5′ Nucleotide Sequences Influence Serum-Modulated Expression of a Human Dihydrofolate Reductase Minigene

Abstract

Human dihydrofolate reductase (DHFR) gene sequences were isolated from DHFR gene-amplified breast cancer cell line MCF-7. These genomic sequences plus human DHFR cDNA sequences were used to construct a DHFR minigene. Calcium phosphate-mediated transfer of minigene DNA into DHFR gene-deleted Chinese hamster ovary cells converted these cells to a DHFR⁺ phenotype at a frequency of 0.12%. Minigene-transfected cells contained 20 to 30 minigene copies per cell and had DHFR enzyme levels similar to those of wild-type MCF-7 human cells (1.4 pmol/mg of protein). In contrast to gene-amplified MCF-7 cells, which contained multiple DHFR mRNA species (1.1, 1.6, 3.8, and 5.3 kilobases), only a single 3.8-kilobase DHFR mRNA was found in minigene-transfected cells. Previous studies on normal cells demonstrated modulation of DHFR levels by a variety of conditions which altered cell growth.
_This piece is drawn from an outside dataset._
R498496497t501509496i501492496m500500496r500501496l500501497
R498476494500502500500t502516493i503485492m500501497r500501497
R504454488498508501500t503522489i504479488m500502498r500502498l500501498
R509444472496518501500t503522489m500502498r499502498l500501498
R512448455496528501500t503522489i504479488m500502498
When cell growth was induced in minigene-transfected cells by release from serum deprivation and DHFR levels were assayed at the time of maximum DNA synthesis, these levels were increased 2.4 to 3.7-fold. In contrast, the DHFR levels in cells transfected with a construct made from DHFR cDNA and viral promoter, intron, and termination sequences were unchanged. Minigene deletions were made and analyzed to determine the DHFR gene sequences responsible for regulation. Deletion of sequences upstream from 322 base pairs 5′ to the start of transcription or 90 base pairs downstream from the termination of translation (which removed most of the 3′ nontranslated region of the gene) did not alter the responsiveness of minigene-transfected cells to serum deprivation. However, when sequences between 322 and 113 base pairs 5′ to the start of transcription were deleted, serum-dependent expression in minigene-transfected cells was affected.